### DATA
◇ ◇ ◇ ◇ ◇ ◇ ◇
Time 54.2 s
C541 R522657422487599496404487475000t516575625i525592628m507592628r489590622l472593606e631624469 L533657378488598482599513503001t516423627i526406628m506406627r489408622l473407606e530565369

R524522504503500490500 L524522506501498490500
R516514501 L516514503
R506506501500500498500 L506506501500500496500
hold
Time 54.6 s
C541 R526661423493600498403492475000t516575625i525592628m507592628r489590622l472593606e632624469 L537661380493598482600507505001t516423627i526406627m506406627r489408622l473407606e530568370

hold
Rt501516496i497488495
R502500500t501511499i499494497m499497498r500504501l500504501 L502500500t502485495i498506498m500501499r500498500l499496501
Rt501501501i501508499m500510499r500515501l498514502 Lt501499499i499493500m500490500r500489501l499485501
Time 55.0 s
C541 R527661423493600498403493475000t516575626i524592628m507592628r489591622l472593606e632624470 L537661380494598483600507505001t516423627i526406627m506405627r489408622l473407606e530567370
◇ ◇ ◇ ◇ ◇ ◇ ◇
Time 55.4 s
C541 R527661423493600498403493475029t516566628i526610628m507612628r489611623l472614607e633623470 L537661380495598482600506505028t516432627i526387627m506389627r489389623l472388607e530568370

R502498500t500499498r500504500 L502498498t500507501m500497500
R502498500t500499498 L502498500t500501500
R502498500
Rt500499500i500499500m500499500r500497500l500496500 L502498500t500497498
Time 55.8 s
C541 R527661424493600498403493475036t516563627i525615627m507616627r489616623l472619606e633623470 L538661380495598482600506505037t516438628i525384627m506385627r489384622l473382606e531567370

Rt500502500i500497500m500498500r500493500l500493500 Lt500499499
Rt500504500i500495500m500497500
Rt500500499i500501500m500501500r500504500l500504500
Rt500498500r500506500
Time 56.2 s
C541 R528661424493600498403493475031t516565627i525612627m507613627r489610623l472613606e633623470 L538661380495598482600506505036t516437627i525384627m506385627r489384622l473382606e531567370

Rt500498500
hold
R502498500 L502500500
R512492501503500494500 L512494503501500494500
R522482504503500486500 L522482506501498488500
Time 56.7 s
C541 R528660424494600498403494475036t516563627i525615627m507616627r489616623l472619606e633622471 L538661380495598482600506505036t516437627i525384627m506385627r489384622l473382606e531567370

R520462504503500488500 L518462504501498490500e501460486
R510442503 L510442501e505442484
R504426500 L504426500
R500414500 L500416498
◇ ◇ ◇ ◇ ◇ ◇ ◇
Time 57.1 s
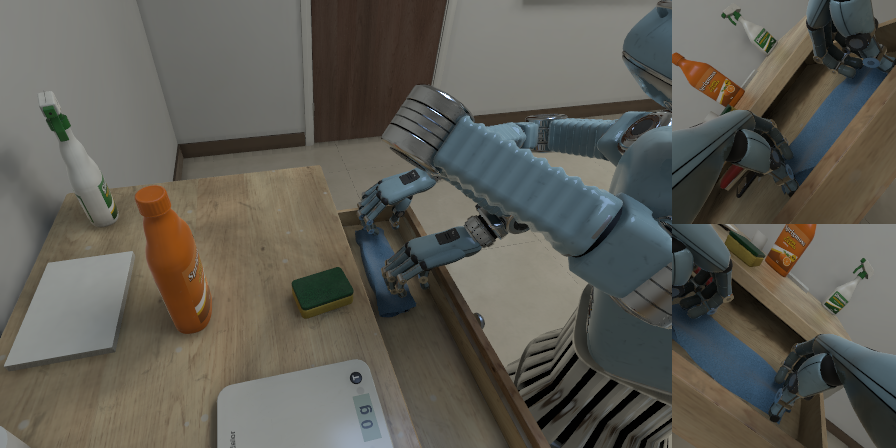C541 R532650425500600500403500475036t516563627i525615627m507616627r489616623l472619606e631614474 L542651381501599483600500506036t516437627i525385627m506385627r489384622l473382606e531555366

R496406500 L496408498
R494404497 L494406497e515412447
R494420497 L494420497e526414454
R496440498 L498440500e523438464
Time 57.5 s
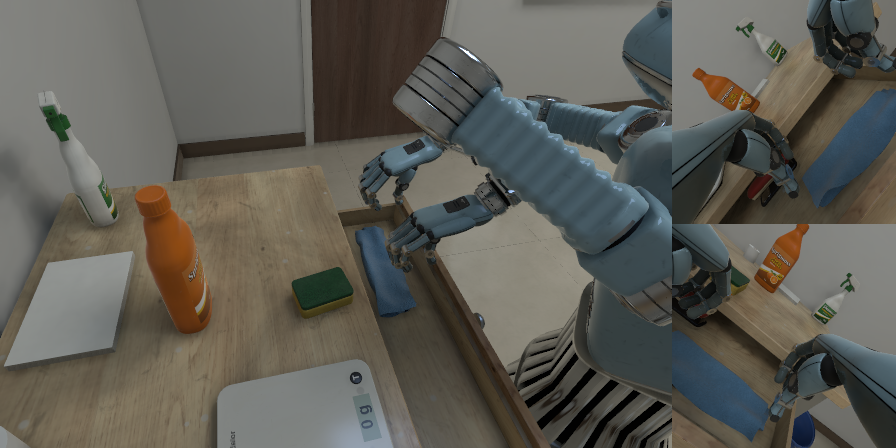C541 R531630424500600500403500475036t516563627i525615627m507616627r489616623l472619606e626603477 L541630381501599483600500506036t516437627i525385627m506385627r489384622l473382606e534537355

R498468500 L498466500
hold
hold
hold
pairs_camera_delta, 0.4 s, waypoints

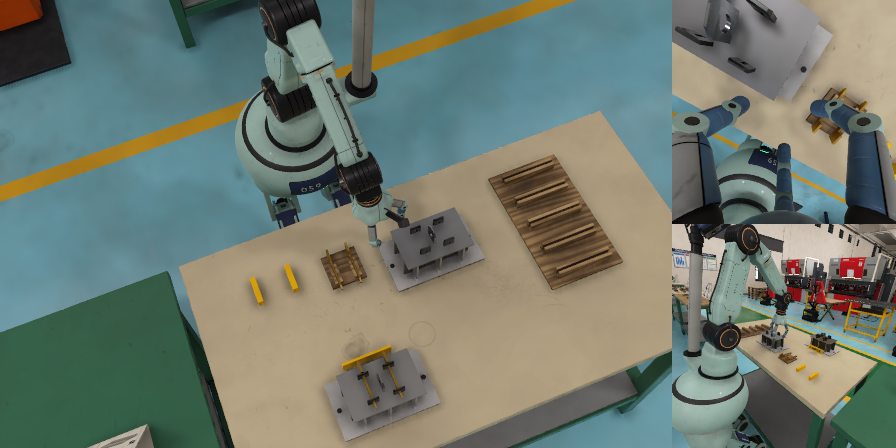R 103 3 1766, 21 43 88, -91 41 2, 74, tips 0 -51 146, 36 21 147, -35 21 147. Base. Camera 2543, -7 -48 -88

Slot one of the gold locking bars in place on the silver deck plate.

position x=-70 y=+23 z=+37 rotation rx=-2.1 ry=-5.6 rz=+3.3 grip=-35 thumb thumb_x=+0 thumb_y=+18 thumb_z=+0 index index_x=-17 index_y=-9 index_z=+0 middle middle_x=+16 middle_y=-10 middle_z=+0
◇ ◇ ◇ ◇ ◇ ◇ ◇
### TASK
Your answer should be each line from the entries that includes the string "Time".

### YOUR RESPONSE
Time 54.2 s
Time 54.6 s
Time 55.0 s
Time 55.4 s
Time 55.8 s
Time 56.2 s
Time 56.7 s
Time 57.1 s
Time 57.5 s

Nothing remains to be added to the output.